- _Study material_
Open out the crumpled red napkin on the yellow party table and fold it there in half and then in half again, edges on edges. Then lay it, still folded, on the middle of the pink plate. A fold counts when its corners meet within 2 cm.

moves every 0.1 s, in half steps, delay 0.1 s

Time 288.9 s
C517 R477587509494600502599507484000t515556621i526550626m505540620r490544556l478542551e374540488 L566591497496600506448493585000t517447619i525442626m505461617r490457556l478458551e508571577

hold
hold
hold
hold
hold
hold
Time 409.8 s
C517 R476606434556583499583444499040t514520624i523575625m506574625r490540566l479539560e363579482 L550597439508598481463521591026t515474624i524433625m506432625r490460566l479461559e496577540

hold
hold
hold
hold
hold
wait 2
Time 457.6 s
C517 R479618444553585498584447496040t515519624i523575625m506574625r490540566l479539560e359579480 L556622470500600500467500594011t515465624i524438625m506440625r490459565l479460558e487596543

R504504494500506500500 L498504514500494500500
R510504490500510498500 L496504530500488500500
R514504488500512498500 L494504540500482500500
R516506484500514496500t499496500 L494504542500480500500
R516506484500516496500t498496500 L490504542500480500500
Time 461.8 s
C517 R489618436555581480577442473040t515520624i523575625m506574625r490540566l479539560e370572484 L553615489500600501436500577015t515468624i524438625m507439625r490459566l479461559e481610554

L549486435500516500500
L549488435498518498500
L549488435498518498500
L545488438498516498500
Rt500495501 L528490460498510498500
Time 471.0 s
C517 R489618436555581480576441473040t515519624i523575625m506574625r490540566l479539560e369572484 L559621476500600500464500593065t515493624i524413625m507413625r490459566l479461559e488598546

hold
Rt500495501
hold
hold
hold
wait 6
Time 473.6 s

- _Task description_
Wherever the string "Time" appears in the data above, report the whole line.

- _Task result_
Time 288.9 s
Time 409.8 s
Time 457.6 s
Time 461.8 s
Time 471.0 s
Time 473.6 s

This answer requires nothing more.